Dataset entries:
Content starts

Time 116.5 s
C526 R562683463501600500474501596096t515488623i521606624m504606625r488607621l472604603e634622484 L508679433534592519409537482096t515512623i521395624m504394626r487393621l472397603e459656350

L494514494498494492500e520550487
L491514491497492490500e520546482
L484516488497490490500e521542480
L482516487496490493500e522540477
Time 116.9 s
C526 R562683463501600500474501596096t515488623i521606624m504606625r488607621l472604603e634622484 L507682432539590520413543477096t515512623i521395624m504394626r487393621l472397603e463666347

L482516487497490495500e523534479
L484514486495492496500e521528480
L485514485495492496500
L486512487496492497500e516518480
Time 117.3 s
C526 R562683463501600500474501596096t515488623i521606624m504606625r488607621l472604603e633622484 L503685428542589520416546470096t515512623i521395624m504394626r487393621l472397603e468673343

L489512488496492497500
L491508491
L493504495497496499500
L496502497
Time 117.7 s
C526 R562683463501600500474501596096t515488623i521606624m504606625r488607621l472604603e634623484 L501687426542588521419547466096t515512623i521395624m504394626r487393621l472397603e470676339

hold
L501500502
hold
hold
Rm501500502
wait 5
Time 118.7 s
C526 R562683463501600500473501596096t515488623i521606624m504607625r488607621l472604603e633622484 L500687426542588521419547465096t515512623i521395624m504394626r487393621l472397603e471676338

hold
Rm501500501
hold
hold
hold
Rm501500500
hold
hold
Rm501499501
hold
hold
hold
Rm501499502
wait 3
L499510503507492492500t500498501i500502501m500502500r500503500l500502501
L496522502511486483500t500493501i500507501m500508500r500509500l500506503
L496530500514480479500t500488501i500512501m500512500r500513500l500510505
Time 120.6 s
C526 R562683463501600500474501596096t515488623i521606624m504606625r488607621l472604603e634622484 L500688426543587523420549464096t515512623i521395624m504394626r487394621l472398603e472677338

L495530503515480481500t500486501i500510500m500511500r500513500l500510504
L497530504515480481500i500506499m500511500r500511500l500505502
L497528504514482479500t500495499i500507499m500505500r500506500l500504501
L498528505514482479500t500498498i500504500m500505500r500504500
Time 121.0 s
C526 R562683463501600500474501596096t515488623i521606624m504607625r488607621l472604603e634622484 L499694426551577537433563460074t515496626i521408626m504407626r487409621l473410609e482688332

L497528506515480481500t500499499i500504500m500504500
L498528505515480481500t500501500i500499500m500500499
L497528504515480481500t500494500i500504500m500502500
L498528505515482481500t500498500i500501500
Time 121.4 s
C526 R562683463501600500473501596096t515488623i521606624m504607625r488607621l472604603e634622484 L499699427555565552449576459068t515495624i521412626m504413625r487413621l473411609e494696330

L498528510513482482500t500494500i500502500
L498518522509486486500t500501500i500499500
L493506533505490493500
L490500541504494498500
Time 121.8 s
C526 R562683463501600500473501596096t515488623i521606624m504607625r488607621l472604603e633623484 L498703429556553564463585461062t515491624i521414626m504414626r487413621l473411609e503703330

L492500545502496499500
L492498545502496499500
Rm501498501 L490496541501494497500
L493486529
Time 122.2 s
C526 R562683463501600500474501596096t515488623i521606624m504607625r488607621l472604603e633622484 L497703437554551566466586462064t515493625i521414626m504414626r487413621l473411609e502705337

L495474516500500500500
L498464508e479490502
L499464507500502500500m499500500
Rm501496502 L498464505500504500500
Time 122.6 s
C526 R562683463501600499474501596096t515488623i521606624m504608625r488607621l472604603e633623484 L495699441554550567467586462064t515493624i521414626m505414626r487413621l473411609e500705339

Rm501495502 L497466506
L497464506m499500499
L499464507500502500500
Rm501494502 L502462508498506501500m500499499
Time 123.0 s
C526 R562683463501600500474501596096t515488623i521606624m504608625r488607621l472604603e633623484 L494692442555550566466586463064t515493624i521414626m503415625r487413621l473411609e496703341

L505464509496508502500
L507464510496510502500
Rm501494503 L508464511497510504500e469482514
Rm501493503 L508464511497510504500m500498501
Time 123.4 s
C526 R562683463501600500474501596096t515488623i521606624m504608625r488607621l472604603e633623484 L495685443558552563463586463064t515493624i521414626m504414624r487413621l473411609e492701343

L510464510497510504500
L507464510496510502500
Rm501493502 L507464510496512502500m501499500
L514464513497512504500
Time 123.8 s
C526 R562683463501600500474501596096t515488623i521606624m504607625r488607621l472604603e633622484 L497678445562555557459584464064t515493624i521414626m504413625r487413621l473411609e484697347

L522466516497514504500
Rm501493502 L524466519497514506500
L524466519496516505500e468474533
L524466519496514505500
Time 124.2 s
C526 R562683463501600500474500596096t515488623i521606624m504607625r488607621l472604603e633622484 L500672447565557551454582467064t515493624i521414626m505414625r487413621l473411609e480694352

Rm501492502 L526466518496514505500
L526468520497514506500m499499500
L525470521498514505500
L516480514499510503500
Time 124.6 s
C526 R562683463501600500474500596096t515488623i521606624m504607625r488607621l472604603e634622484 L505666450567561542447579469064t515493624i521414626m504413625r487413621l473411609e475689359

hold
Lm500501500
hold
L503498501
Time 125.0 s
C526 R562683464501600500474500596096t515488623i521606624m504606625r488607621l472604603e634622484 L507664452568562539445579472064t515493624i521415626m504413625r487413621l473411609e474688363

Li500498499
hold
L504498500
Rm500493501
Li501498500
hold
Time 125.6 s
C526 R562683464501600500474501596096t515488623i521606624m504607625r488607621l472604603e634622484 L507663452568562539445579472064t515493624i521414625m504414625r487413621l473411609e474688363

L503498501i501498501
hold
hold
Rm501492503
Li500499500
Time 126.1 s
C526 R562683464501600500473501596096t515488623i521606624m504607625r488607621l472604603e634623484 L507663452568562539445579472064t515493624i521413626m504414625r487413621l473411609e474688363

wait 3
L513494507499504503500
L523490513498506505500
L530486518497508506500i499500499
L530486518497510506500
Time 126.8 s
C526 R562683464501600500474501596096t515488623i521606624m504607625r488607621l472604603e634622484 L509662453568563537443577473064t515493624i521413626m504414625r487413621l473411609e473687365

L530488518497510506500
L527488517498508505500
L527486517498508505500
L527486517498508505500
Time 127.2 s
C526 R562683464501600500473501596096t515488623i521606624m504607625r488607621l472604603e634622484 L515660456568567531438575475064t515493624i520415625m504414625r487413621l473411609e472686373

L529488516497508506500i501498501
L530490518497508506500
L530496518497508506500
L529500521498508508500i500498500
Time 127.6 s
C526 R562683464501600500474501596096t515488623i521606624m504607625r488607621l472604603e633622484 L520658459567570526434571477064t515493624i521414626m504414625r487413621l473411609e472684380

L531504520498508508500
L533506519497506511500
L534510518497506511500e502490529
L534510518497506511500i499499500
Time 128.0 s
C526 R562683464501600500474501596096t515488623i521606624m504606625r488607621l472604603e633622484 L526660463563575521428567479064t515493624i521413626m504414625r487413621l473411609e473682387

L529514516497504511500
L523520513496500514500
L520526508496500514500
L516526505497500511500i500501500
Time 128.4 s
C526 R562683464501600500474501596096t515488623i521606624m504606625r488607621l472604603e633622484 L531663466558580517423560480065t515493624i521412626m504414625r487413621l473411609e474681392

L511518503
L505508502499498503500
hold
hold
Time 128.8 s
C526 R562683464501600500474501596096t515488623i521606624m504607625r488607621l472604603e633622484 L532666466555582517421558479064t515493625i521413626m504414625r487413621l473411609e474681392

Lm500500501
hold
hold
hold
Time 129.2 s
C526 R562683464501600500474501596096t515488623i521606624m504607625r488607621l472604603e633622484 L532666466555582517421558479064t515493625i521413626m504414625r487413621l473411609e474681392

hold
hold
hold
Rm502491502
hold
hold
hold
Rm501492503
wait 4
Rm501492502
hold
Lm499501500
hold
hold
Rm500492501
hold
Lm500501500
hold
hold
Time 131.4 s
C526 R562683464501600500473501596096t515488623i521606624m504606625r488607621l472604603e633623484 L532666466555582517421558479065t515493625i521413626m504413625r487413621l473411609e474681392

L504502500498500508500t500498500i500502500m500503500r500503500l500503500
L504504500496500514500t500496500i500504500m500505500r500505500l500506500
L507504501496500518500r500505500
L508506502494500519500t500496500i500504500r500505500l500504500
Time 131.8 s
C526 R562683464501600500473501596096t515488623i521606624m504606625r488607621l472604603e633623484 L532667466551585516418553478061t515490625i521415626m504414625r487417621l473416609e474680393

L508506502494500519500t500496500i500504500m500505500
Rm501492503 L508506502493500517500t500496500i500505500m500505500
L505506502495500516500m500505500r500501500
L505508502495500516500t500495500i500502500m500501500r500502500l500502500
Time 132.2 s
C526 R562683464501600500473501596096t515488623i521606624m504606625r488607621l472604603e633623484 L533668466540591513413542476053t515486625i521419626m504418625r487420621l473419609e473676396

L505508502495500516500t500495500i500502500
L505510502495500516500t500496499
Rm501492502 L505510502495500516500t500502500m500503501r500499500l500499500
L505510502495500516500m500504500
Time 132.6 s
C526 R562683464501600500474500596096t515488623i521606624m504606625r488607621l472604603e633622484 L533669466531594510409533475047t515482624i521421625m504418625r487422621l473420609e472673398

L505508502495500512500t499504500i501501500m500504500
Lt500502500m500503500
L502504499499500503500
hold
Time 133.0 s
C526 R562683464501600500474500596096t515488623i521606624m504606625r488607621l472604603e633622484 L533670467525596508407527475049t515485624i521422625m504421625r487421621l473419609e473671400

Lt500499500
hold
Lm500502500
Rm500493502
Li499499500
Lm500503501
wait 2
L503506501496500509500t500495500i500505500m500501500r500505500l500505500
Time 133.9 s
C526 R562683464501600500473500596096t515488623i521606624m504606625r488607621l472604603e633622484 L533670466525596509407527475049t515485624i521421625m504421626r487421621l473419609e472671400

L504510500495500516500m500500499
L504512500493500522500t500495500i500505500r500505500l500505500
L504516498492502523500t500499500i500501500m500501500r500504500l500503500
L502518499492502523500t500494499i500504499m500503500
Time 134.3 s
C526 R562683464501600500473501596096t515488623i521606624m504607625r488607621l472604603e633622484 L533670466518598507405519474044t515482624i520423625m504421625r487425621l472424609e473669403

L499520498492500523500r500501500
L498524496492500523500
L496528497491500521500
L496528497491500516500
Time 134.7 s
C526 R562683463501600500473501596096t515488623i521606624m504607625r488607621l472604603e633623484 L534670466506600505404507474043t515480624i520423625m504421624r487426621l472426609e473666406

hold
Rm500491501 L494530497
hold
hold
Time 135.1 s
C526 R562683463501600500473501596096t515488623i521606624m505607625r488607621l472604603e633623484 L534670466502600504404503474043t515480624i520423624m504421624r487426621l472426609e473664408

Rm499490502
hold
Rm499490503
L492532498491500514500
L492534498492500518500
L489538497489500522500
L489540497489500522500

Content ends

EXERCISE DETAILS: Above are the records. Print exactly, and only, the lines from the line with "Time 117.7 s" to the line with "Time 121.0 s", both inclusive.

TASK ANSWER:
Time 117.7 s
C526 R562683463501600500474501596096t515488623i521606624m504606625r488607621l472604603e634623484 L501687426542588521419547466096t515512623i521395624m504394626r487393621l472397603e470676339

hold
L501500502
hold
hold
Rm501500502
wait 5
Time 118.7 s
C526 R562683463501600500473501596096t515488623i521606624m504607625r488607621l472604603e633622484 L500687426542588521419547465096t515512623i521395624m504394626r487393621l472397603e471676338

hold
Rm501500501
hold
hold
hold
Rm501500500
hold
hold
Rm501499501
hold
hold
hold
Rm501499502
wait 3
L499510503507492492500t500498501i500502501m500502500r500503500l500502501
L496522502511486483500t500493501i500507501m500508500r500509500l500506503
L496530500514480479500t500488501i500512501m500512500r500513500l500510505
Time 120.6 s
C526 R562683463501600500474501596096t515488623i521606624m504606625r488607621l472604603e634622484 L500688426543587523420549464096t515512623i521395624m504394626r487394621l472398603e472677338

L495530503515480481500t500486501i500510500m500511500r500513500l500510504
L497530504515480481500i500506499m500511500r500511500l500505502
L497528504514482479500t500495499i500507499m500505500r500506500l500504501
L498528505514482479500t500498498i500504500m500505500r500504500
Time 121.0 s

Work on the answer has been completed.